We think we can imagine a perfect material world, and therefore God can surely create it, but we do not realize that our imaginations pull visions of perfection from other dimensions.

Remarkably, in the western world, although instant physical healing is uncommon (but not unknown), in some third world countries, occasionally as many as seventy percent of those who seek healing prayer are healed.  These healings (hundreds of thousands of them) are medically validated, and yet, (amazingly!), our western world ignores and rejects the hard evidence.

I have seen these healings with my own eyes.  It is a terrifying and wonderful experience.  As Winston Churchill said many years ago, “Men occasionally stumble over the truth, but most of them pick themselves up and hurry off as if nothing ever happened.
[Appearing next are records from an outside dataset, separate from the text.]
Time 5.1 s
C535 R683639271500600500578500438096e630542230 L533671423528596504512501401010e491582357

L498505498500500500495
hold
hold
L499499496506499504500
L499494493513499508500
Although we often overlook unexplored healing opportunities, even as we may resent even the possibility of suffering, both are part of our inherent capacity of free will.

God, (as I think you will agree), is neither powerless, or the source of evil, but has created a world where the free will we get to exercise comes with an inevitable price tag.  That price tag is the risk and consequence of pain and suffering.

The two are entwined, opposite sides of the same coin.  Choice, to be choice, must have consequence.  If all my choices, good or bad, lead only to good (or bad) results, then choice has been erased.

This same ability to choose, to exercise free will, must also extend to the very edges of perception: to the interface between thought, motive and the sub atomic energies which then transfer our decisions to neurons, minds, and eventually, muscles.  We then speak or act what was conceived within our souls and spirits.

Therefore, all those realms within us, as they are part of a seamless process that manifests in our choices, must also be subject to consequence.

And that brings us back to ground zero: what do we choose?  Good… or evil?  Forgiveness or judgement?  If we are secretly furious with this unknown God, will we choose pain and evil?  Probably not.  But if we choose to believe that God has failed us because pain is a reality, that choice too… Will have consequences.

We may then find ourselves in the difficult position of blaming God for bad things, even as we also benefit from all that is good. And while God is not surprised by our anger, he knows it will be a barrier to healing, for just as anger fuels rejection and denial, both are always a manifestation of inner pain.

In conclusion, I have noticed (with all due respect) that philosophers who believe ignorance is the source of evil, are not only in disagreement with Jesus’ own words, but are not having much success healing the sick.

From my own years of actual experience, genuine emotional and physical healing comes when malevolent (as against mindless) evil is overcome.

I’m a realist.  If an idea sounds good, but doesn’t work… I’ll go with the one that does.